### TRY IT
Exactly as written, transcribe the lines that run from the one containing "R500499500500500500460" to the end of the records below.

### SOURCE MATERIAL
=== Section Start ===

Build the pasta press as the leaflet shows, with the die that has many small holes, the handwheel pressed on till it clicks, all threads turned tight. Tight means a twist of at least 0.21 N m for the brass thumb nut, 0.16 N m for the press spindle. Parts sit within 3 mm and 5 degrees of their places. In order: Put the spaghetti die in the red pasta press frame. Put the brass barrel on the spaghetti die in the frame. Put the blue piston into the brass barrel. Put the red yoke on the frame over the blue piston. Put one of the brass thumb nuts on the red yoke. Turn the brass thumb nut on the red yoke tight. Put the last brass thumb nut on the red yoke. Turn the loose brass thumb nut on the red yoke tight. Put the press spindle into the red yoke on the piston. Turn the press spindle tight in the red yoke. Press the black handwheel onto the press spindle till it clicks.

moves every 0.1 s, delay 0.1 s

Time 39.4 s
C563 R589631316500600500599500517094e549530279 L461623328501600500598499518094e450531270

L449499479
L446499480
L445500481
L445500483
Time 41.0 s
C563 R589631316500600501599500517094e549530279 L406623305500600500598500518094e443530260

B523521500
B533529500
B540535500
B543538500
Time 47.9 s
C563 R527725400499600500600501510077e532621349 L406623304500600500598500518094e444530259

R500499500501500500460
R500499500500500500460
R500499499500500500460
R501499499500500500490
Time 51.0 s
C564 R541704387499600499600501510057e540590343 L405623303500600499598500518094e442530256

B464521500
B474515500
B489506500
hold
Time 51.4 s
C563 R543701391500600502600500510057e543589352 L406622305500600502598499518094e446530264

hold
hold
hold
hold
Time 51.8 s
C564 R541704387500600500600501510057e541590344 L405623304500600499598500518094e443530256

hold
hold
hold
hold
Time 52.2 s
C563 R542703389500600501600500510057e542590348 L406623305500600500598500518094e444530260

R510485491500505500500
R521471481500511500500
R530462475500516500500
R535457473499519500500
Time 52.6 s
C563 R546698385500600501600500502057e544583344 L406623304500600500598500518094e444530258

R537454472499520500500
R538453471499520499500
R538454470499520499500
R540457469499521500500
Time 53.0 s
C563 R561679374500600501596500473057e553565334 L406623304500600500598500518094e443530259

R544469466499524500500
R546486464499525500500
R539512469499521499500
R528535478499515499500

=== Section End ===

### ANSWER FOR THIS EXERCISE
R500499500500500500460
R500499499500500500460
R501499499500500500490
Time 51.0 s
C564 R541704387499600499600501510057e540590343 L405623303500600499598500518094e442530256

B464521500
B474515500
B489506500
hold
Time 51.4 s
C563 R543701391500600502600500510057e543589352 L406622305500600502598499518094e446530264

hold
hold
hold
hold
Time 51.8 s
C564 R541704387500600500600501510057e541590344 L405623304500600499598500518094e443530256

hold
hold
hold
hold
Time 52.2 s
C563 R542703389500600501600500510057e542590348 L406623305500600500598500518094e444530260

R510485491500505500500
R521471481500511500500
R530462475500516500500
R535457473499519500500
Time 52.6 s
C563 R546698385500600501600500502057e544583344 L406623304500600500598500518094e444530258

R537454472499520500500
R538453471499520499500
R538454470499520499500
R540457469499521500500
Time 53.0 s
C563 R561679374500600501596500473057e553565334 L406623304500600500598500518094e443530259

R544469466499524500500
R546486464499525500500
R539512469499521499500
R528535478499515499500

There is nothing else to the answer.